Spartacus Rugby
- Full name: Spartacus Rugby Union Football Club
- Sport: Rugby Union
- Founded: 1968
- League: Allsvenskan
- Home ground: Partille (capacity: 1000)
- Anthem: "Spartacus, Superstars"
- President: Emanuel Gustavsson
- Head coach: Jonas Ahl
- Captain: James Halpin
- Motto: "Victory or Valhalla"

Strip
- Red-and-white hooped Jersey, white shorts, red socks

= Spartacus Rugby Club =

Rugby club in Gothenburg, Sweden

Spartacus Rugby Union Football Club, is a Rugby Union team in Gothenburg, Sweden, playing in the top Swedish League.

== History ==

Spartacus Rugby Union Football Club was founded in 1968. At the helm were Göran Olsson, John Phelan and Willard Sartre. Then, Spartacus only had a senior men's team. It is the same today, but in recent years they also have had success in ladies and youth teams.

Spartacus Rugby Club has undergone periods of generational transition at senior level, with many players progressing through the club's youth academy.
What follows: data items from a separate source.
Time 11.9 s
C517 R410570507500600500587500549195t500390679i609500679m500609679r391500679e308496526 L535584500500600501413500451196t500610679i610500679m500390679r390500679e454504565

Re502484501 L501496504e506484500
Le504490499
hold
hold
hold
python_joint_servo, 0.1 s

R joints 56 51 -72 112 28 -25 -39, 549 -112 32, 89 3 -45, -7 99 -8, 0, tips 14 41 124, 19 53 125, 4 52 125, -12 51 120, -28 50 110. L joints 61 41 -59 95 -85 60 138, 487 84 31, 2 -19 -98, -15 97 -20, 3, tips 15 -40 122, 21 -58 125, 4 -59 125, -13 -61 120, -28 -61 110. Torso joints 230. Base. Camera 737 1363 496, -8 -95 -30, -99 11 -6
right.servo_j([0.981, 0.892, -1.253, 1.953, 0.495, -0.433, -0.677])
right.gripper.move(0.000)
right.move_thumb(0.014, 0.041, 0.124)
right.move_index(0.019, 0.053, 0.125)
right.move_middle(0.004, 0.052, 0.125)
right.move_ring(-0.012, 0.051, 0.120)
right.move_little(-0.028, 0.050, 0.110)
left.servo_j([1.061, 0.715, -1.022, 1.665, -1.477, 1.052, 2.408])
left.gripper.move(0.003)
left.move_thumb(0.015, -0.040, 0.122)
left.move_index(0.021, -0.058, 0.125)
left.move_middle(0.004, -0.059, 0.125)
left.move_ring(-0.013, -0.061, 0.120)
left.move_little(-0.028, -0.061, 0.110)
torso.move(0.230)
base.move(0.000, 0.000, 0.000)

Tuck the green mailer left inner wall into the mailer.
The senior squad has also included international players from countries such as England, Ireland, France, New Zealand, and Fiji. In early 2006, the club appointed Jonas Ahl as head coach; at the time, he also served as coach of the Swedish women's national rugby team. Under his leadership, Spartacus earned promotion to the Allsvenskan, the highest division in Swedish rugby.

== Colours and Jumper ==

Spartacus wear a red and white hooped jersey (same as the Japanese National Team).